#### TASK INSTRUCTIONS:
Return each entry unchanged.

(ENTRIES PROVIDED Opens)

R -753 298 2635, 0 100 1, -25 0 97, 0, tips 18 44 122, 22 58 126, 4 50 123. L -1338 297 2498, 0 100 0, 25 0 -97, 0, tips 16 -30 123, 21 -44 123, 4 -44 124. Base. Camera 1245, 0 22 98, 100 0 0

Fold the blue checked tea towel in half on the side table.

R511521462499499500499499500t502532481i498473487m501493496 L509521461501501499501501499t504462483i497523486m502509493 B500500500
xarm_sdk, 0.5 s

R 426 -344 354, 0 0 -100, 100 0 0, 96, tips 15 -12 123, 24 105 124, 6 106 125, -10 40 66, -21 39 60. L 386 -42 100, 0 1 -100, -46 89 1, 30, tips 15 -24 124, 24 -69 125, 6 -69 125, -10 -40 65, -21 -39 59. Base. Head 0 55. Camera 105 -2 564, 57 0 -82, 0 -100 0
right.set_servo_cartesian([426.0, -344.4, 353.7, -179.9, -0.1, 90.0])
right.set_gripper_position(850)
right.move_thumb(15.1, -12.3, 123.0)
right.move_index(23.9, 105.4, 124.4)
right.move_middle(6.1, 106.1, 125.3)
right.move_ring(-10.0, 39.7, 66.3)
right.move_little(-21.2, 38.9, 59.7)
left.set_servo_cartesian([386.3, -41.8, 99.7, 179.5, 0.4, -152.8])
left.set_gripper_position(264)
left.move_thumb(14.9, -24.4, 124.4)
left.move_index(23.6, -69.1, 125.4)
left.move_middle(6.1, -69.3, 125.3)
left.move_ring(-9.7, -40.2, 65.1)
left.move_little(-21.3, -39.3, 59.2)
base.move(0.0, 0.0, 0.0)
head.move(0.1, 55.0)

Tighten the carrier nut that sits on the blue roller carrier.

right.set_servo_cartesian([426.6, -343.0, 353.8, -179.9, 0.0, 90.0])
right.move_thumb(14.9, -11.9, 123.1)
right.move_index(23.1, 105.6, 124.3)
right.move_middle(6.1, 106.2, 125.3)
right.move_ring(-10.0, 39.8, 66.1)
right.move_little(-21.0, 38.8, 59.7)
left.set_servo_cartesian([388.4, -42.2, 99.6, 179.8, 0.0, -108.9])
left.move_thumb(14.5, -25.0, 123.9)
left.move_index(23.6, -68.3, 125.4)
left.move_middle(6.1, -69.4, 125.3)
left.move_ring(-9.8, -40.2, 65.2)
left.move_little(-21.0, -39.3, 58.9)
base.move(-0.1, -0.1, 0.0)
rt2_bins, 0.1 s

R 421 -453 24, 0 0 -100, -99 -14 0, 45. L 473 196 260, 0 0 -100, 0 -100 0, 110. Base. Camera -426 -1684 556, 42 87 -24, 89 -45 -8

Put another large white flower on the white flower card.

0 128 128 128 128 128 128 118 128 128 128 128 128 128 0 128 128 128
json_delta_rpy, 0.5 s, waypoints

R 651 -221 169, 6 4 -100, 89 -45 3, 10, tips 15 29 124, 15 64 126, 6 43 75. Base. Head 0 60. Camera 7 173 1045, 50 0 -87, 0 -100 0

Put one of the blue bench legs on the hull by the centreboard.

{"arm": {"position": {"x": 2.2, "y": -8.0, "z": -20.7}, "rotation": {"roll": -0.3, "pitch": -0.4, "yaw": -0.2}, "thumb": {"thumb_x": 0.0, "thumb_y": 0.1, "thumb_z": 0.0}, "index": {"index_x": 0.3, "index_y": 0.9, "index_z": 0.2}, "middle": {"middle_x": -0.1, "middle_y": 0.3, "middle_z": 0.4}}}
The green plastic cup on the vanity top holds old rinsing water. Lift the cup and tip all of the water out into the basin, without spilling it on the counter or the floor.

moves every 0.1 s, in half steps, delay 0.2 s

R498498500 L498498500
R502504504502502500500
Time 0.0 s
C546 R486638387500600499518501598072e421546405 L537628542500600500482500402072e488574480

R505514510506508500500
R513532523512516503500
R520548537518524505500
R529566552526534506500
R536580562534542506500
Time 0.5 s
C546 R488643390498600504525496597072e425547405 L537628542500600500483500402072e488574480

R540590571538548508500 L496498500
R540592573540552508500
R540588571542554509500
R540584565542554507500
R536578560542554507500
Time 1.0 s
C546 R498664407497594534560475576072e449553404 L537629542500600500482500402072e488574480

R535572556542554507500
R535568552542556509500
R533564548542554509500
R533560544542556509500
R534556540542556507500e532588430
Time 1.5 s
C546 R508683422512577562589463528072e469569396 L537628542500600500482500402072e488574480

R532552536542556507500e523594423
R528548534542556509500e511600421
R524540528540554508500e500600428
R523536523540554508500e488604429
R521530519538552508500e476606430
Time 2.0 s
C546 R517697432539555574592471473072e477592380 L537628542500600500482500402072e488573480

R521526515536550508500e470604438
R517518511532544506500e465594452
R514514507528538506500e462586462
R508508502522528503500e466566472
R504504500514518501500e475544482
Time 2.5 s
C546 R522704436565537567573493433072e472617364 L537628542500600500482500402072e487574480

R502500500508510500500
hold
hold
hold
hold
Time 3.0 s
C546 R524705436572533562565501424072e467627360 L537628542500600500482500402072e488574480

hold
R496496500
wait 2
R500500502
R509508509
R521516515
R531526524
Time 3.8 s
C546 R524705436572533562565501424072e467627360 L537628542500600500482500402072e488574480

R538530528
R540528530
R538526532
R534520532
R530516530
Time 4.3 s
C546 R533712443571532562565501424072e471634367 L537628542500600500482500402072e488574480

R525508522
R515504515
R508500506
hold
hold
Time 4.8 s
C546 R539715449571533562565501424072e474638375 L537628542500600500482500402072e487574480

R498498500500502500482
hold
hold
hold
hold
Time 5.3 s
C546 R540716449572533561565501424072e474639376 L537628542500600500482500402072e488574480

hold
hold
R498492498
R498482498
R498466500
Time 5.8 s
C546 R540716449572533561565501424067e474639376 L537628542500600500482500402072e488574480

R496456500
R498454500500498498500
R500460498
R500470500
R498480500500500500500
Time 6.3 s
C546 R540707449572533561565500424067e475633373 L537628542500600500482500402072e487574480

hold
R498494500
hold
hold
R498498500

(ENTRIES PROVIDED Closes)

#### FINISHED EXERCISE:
R -753 298 2635, 0 100 1, -25 0 97, 0, tips 18 44 122, 22 58 126, 4 50 123. L -1338 297 2498, 0 100 0, 25 0 -97, 0, tips 16 -30 123, 21 -44 123, 4 -44 124. Base. Camera 1245, 0 22 98, 100 0 0

Fold the blue checked tea towel in half on the side table.

R511521462499499500499499500t502532481i498473487m501493496 L509521461501501499501501499t504462483i497523486m502509493 B500500500
xarm_sdk, 0.5 s

R 426 -344 354, 0 0 -100, 100 0 0, 96, tips 15 -12 123, 24 105 124, 6 106 125, -10 40 66, -21 39 60. L 386 -42 100, 0 1 -100, -46 89 1, 30, tips 15 -24 124, 24 -69 125, 6 -69 125, -10 -40 65, -21 -39 59. Base. Head 0 55. Camera 105 -2 564, 57 0 -82, 0 -100 0
right.set_servo_cartesian([426.0, -344.4, 353.7, -179.9, -0.1, 90.0])
right.set_gripper_position(850)
right.move_thumb(15.1, -12.3, 123.0)
right.move_index(23.9, 105.4, 124.4)
right.move_middle(6.1, 106.1, 125.3)
right.move_ring(-10.0, 39.7, 66.3)
right.move_little(-21.2, 38.9, 59.7)
left.set_servo_cartesian([386.3, -41.8, 99.7, 179.5, 0.4, -152.8])
left.set_gripper_position(264)
left.move_thumb(14.9, -24.4, 124.4)
left.move_index(23.6, -69.1, 125.4)
left.move_middle(6.1, -69.3, 125.3)
left.move_ring(-9.7, -40.2, 65.1)
left.move_little(-21.3, -39.3, 59.2)
base.move(0.0, 0.0, 0.0)
head.move(0.1, 55.0)

Tighten the carrier nut that sits on the blue roller carrier.

right.set_servo_cartesian([426.6, -343.0, 353.8, -179.9, 0.0, 90.0])
right.move_thumb(14.9, -11.9, 123.1)
right.move_index(23.1, 105.6, 124.3)
right.move_middle(6.1, 106.2, 125.3)
right.move_ring(-10.0, 39.8, 66.1)
right.move_little(-21.0, 38.8, 59.7)
left.set_servo_cartesian([388.4, -42.2, 99.6, 179.8, 0.0, -108.9])
left.move_thumb(14.5, -25.0, 123.9)
left.move_index(23.6, -68.3, 125.4)
left.move_middle(6.1, -69.4, 125.3)
left.move_ring(-9.8, -40.2, 65.2)
left.move_little(-21.0, -39.3, 58.9)
base.move(-0.1, -0.1, 0.0)
rt2_bins, 0.1 s

R 421 -453 24, 0 0 -100, -99 -14 0, 45. L 473 196 260, 0 0 -100, 0 -100 0, 110. Base. Camera -426 -1684 556, 42 87 -24, 89 -45 -8

Put another large white flower on the white flower card.

0 128 128 128 128 128 128 118 128 128 128 128 128 128 0 128 128 128
json_delta_rpy, 0.5 s, waypoints

R 651 -221 169, 6 4 -100, 89 -45 3, 10, tips 15 29 124, 15 64 126, 6 43 75. Base. Head 0 60. Camera 7 173 1045, 50 0 -87, 0 -100 0

Put one of the blue bench legs on the hull by the centreboard.

{"arm": {"position": {"x": 2.2, "y": -8.0, "z": -20.7}, "rotation": {"roll": -0.3, "pitch": -0.4, "yaw": -0.2}, "thumb": {"thumb_x": 0.0, "thumb_y": 0.1, "thumb_z": 0.0}, "index": {"index_x": 0.3, "index_y": 0.9, "index_z": 0.2}, "middle": {"middle_x": -0.1, "middle_y": 0.3, "middle_z": 0.4}}}
The green plastic cup on the vanity top holds old rinsing water. Lift the cup and tip all of the water out into the basin, without spilling it on the counter or the floor.

moves every 0.1 s, in half steps, delay 0.2 s

R498498500 L498498500
R502504504502502500500
Time 0.0 s
C546 R486638387500600499518501598072e421546405 L537628542500600500482500402072e488574480

R505514510506508500500
R513532523512516503500
R520548537518524505500
R529566552526534506500
R536580562534542506500
Time 0.5 s
C546 R488643390498600504525496597072e425547405 L537628542500600500483500402072e488574480

R540590571538548508500 L496498500
R540592573540552508500
R540588571542554509500
R540584565542554507500
R536578560542554507500
Time 1.0 s
C546 R498664407497594534560475576072e449553404 L537629542500600500482500402072e488574480

R535572556542554507500
R535568552542556509500
R533564548542554509500
R533560544542556509500
R534556540542556507500e532588430
Time 1.5 s
C546 R508683422512577562589463528072e469569396 L537628542500600500482500402072e488574480

R532552536542556507500e523594423
R528548534542556509500e511600421
R524540528540554508500e500600428
R523536523540554508500e488604429
R521530519538552508500e476606430
Time 2.0 s
C546 R517697432539555574592471473072e477592380 L537628542500600500482500402072e488573480

R521526515536550508500e470604438
R517518511532544506500e465594452
R514514507528538506500e462586462
R508508502522528503500e466566472
R504504500514518501500e475544482
Time 2.5 s
C546 R522704436565537567573493433072e472617364 L537628542500600500482500402072e487574480

R502500500508510500500
hold
hold
hold
hold
Time 3.0 s
C546 R524705436572533562565501424072e467627360 L537628542500600500482500402072e488574480

hold
R496496500
wait 2
R500500502
R509508509
R521516515
R531526524
Time 3.8 s
C546 R524705436572533562565501424072e467627360 L537628542500600500482500402072e488574480

R538530528
R540528530
R538526532
R534520532
R530516530
Time 4.3 s
C546 R533712443571532562565501424072e471634367 L537628542500600500482500402072e488574480

R525508522
R515504515
R508500506
hold
hold
Time 4.8 s
C546 R539715449571533562565501424072e474638375 L537628542500600500482500402072e487574480

R498498500500502500482
hold
hold
hold
hold
Time 5.3 s
C546 R540716449572533561565501424072e474639376 L537628542500600500482500402072e488574480

hold
hold
R498492498
R498482498
R498466500
Time 5.8 s
C546 R540716449572533561565501424067e474639376 L537628542500600500482500402072e488574480

R496456500
R498454500500498498500
R500460498
R500470500
R498480500500500500500
Time 6.3 s
C546 R540707449572533561565500424067e475633373 L537628542500600500482500402072e487574480

hold
R498494500
hold
hold
R498498500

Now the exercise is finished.